For the first quarter ended April 19, 2025, Advance Auto Parts (NYSE:AAP) reported an adjusted loss per share of $0.22, significantly beating analyst estimates of a $0.69 loss. Revenue came in at $2.58 billion, surpassing the consensus forecast of $2.51 billion. However, this represents a decline from $2.8 billion in the same quarter last year.
Comparable store sales decreased 0.6% YoY, excluding store closing sales at over 500 corporate locations that were shuttered as part of the company’s optimization program. Gross profit margin contracted to 42.9% from 43.4% in the prior-year quarter, primarily due to liquidation sales at closing stores.
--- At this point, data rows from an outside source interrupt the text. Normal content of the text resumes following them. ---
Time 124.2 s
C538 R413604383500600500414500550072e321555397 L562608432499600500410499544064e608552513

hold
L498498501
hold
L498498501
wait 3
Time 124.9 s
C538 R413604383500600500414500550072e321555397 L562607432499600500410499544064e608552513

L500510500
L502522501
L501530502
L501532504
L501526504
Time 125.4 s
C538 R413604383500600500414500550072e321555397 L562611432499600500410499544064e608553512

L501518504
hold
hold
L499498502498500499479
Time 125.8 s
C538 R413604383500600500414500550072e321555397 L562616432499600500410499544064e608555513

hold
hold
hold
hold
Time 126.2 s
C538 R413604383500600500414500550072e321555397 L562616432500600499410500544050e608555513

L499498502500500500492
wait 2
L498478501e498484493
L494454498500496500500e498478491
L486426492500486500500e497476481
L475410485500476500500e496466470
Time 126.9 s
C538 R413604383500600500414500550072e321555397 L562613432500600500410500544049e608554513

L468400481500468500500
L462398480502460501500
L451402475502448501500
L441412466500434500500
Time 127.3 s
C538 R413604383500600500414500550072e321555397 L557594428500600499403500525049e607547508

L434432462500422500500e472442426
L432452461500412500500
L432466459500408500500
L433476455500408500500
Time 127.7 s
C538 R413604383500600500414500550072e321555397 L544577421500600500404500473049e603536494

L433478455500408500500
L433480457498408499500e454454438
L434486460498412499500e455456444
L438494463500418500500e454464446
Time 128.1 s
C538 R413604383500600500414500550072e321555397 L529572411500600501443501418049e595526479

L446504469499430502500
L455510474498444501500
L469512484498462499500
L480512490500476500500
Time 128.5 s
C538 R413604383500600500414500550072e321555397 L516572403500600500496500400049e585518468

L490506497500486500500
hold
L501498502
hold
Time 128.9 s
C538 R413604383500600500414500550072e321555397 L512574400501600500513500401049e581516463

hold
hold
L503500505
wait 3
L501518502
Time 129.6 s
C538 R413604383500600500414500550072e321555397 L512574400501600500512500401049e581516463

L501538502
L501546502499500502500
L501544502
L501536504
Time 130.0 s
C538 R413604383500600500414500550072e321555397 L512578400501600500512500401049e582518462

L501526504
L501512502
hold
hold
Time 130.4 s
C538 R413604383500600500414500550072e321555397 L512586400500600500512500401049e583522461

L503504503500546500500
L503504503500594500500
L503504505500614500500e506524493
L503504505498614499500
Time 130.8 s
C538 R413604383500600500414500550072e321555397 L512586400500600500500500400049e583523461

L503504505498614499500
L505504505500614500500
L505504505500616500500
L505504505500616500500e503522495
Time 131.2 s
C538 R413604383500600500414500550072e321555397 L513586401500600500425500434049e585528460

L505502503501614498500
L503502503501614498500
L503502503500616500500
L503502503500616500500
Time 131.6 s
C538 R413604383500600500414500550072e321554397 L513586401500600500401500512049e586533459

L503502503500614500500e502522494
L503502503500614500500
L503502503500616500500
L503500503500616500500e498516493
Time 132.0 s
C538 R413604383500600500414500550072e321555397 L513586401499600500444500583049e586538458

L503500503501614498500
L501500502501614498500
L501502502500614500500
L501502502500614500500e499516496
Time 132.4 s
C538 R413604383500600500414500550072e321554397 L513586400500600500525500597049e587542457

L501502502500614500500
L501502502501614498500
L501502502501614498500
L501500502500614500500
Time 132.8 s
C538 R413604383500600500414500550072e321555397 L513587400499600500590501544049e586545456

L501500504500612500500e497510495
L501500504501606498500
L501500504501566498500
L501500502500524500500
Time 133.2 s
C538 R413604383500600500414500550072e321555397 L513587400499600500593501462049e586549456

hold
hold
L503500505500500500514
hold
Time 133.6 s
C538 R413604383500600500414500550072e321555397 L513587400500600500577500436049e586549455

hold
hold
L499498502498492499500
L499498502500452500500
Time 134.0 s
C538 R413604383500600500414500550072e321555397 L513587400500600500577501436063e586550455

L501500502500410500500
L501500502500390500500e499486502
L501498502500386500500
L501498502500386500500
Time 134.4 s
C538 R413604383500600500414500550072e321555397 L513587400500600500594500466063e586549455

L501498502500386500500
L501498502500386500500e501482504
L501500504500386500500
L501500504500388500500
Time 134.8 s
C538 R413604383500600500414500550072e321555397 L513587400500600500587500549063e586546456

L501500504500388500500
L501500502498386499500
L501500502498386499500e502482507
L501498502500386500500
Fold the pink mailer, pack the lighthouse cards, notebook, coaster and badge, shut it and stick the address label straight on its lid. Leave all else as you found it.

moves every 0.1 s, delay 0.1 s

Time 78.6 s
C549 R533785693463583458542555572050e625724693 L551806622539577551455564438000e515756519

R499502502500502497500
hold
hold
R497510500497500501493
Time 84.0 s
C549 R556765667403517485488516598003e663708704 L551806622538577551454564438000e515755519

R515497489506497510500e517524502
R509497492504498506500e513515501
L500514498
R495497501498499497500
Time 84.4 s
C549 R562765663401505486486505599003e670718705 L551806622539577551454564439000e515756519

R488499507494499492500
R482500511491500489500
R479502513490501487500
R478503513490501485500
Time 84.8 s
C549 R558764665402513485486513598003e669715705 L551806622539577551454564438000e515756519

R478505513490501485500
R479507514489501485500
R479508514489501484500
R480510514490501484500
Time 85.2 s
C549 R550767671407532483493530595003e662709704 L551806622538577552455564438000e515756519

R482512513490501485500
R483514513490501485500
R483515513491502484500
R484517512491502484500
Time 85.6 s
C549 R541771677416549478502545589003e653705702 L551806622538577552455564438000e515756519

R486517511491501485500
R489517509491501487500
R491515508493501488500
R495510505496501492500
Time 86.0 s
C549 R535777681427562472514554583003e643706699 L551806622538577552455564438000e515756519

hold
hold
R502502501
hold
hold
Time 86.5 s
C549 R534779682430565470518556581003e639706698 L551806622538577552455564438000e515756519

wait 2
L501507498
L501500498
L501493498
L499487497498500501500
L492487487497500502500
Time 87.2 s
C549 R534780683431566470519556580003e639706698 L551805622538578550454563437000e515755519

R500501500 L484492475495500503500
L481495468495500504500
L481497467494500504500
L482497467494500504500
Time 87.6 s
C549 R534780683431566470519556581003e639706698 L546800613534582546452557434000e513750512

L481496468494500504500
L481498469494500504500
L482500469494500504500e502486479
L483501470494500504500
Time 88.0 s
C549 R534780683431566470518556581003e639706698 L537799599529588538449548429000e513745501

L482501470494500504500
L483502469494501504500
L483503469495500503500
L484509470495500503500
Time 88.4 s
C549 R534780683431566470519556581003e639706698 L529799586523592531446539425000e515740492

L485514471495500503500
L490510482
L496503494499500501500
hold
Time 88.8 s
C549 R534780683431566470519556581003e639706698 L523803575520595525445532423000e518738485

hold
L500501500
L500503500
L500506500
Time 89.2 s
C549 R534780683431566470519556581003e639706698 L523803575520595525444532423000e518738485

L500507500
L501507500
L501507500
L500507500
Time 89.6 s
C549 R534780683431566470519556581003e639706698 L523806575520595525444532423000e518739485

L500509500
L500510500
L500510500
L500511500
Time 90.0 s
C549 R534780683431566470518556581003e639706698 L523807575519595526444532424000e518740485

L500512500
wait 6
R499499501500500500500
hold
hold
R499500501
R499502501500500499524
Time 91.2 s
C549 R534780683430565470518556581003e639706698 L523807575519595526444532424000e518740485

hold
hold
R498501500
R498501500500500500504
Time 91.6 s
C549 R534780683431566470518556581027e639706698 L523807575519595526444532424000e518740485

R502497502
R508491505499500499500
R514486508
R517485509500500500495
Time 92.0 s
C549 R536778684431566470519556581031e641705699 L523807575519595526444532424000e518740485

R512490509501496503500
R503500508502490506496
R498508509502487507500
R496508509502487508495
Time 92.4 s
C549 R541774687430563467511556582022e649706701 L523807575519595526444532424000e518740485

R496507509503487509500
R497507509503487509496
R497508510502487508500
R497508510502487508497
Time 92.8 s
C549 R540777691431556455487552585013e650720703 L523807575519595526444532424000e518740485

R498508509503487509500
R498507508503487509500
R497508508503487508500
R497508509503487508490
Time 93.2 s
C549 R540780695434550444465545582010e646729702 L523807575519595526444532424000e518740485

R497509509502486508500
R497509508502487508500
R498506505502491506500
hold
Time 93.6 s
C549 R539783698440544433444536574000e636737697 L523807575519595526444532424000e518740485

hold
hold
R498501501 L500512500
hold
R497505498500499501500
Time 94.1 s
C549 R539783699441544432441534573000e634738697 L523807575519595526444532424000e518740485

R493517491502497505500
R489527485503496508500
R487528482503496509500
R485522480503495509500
"The Advance team delivered better than expected sales and profitability in the first quarter," said Shane O’Kelly, president and CEO. "During the quarter, we also successfully completed our store footprint optimization within an accelerated timeframe, while continuing to make progress on our other strategic initiatives."
Despite the challenging economic backdrop, including recently implemented tariffs, Advance Auto Parts reaffirmed its full-year 2025 guidance. The company expects net sales between $8.4 billion and $8.6 billion, with comparable store sales growth of 0.5% to 1.5%. Adjusted earnings per share are projected to be in the range of $1.50 to $2.50 compared to the consensus estimate of $1.54.